Environmental and socio-economic analyses confirmed significantly lower impact scores for solvent-free SafeWax than for 43 conventional fungicides. Shelf-life tests validated short-term stability (3 months) and long-term baseline stability of 2–5 years.
Beyond antifungal action, SafeWax provided thermal protection, lowering leaf temperature by 5–7 °C, and exhibited water-harvesting properties by delaying dew formation and promoting droplet removal.
Finally, the regulatory pathway was redefined: composed solely of naturally derived fatty acids acting via a passive superhydrophobic mechanism, SafeWax is no longer classified under PPP Regulation 1107/2009 but is being positioned as a Superhydrophobic Physical Barrier under more suitable regulatory provisions.

SafeWax represents a significant advancement beyond the current state of the art in crop protection coatings and bio-based surface technologies. Unlike conventional fungicides or biopesticides, which rely on biochemical activity and require frequent reapplication, SafeWax operates through a purely physical passive mechanism, forming a superhydrophobic, bio-based coating that prevents water accumulation and pathogen colonization.

SafeWax solvent-free formulation, composed of naturally derived saturated fatty acids, delivers an environmentally-friendly alternative to copper- or sulfur-based fungicides. While SafeWax achieves up to 90% leaf coverage, the coating retains optical transparency (>60%) in the photosynthetically active range, a performance balance not achieved by existing protective films (typically below 20-30%).

Open-field validation demonstrated maintained antifungal efficacy at 15-day spray intervals, surpassing leading commercial biopesticides (SafeWax 70–85% efficacy vs. 58–62% for commercial counterparts). This marks a paradigm shift from weekly applications typical of conventional products, reducing labor, water, and material inputs.

Furthermore, SafeWax introduces a new functional domain via combining infrared reflectance–induced cooling (5–7 °C leaf temperature reduction) with UV shielding and water-harvesting capabilities, providing integrated protection against abiotic stress.

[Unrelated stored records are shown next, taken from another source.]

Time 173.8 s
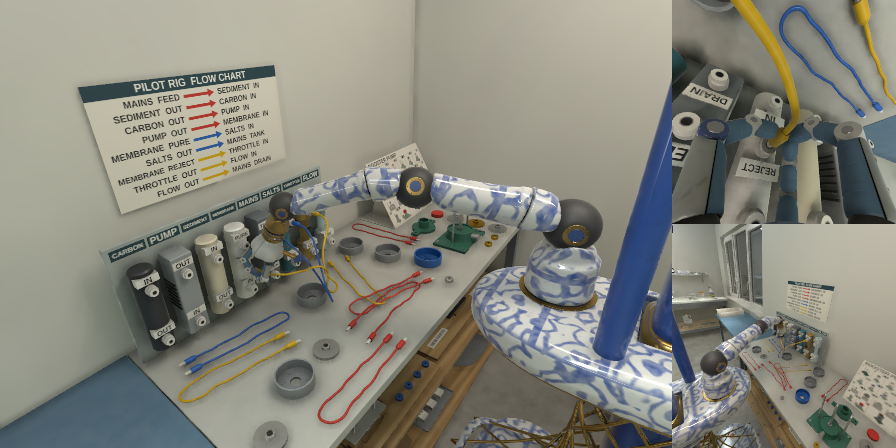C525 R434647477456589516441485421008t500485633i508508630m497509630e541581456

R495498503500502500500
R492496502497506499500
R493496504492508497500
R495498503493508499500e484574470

Collectively, these results establish SafeWax as a novel multifunctional coating offering physical protection, climate adaptation, and sustainability benefits that clearly offer an alternative to existing agricultural surface crop protection technologies.

Key needs to ensure further uptake and success:

Further Research: To consolidate and extend SafeWax’s proof of concept, additional research and demonstration activities are needed. Multi-season, multi-crop semi- and open-field trials should be conducted under different climatic conditions to confirm durability, reapplication frequency, and crop compatibility.

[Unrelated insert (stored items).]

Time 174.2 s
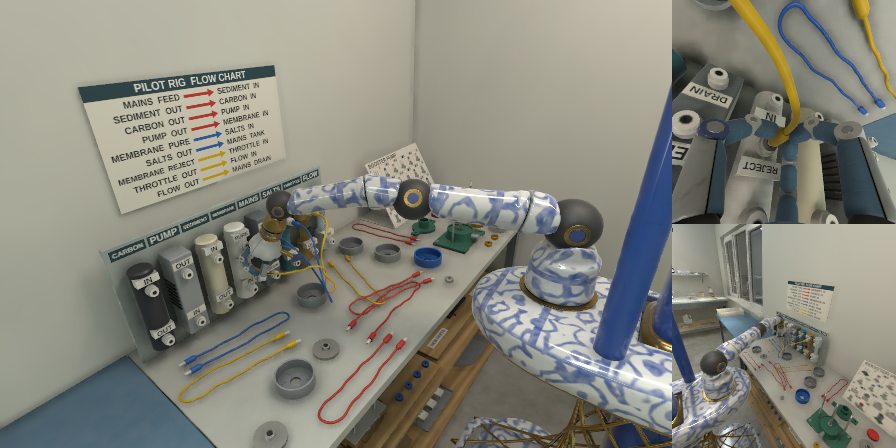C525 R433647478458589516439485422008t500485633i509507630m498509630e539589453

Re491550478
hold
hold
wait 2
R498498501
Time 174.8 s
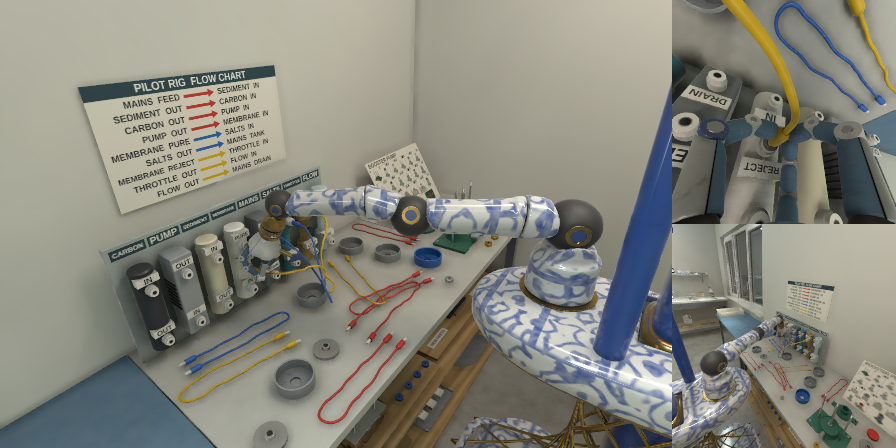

IPR Support: The solvent-free formulation is currently under patent filing, securing core intellectual property. Ongoing IPR support will include freedom-to-operate analysis, national and international patent prosecution, and exploration of licensing or joint-development models.

Access to Markets: To ensure smooth market entry, SafeWax requires engagement with agrochemical distributors, cooperatives, and vineyard associations to define distribution channels and application protocols. A detailed business model and cost–benefit analysis will be developed to highlight reduced spray frequency and environmental climate-change mitigating advantages.

Supportive Regulatory Framework: Given that SafeWax acts via a passive, physical-barrier mechanism, continued dialogue with regulatory national and international authorities is essential to confirm its classification as a Superhydrophobic Physical Barrier rather than a Plant Protection Product (PPP) under Regulation (EC) No. 1107/2009. Preparation of a targeted regulatory dossier and engagement with standardisation bodies will ensure alignment with EU environmental and safety requirements.